Epilepsy Oral: initially 100 – 200 mg 1-2 times daily, increased slowly by increments of up 200 mg daily every week to an usual maintenance dose of 0.8 – 1.2 g daily in divided doses; up to 2 g daily may occasionally be necessary.

By rectum: for short-term use (Max. 7 days) when oral therapy temporarily not possible; 125-mg suppository approximately equivalent to 100-mg tablet, but final adjustment should always depend on clinical response. Max. 1 g daily in 4 divided doses.

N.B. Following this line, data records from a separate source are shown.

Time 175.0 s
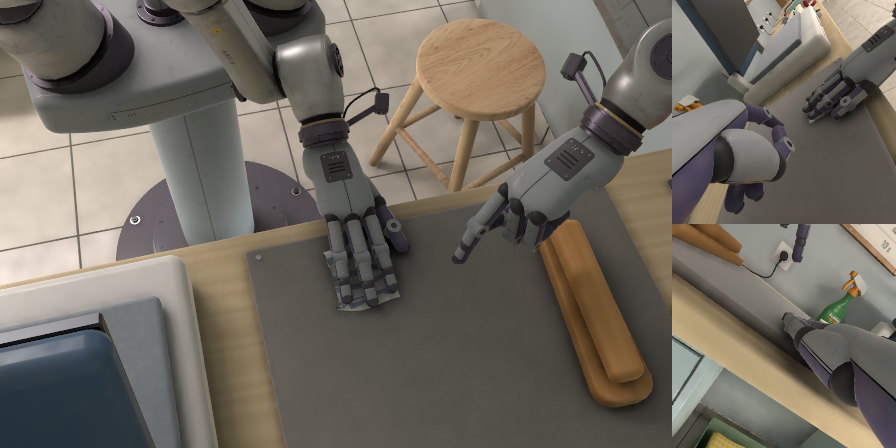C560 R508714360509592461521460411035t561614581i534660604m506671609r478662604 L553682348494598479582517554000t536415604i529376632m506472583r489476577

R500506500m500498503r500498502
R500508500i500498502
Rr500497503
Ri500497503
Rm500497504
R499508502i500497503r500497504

Elderly: reduce initial dose.

Child: the usual daily dose may be given according to age as follows:

  • Up to 1 year: 100 to 200 mg
  • 1 to 5 years: 200 to 400 mg
  • 5 to 10 years: 400 to 600 mg
  • 10 to 15 years: 0.6 to 1 g
  • Over 15 years: usual adult doses

The maximum recommended daily dose, according to age, is as follows:

  • Up to 6 years: 35 mg/kg
  • 6 to 15 years: 1 g
  • Over 15 years: 1.2 g
Neuropathic Pain By mouth:
  • 300 mg once daily on day 1, then
  • 300 mg twice daily on day 2, then
  • 300 mg 3 times daily on day 3.

Alternatively, 300 mg 3 times daily on day 1, then increased according to response in steps of 300mg (in 3 divided doses) every 2-3 days up to max. 3.6 g daily.

Migraine prophylaxis By mouth:
  • initially 300 mg daily, increased according to response up to 2.4 g daily in divided doses.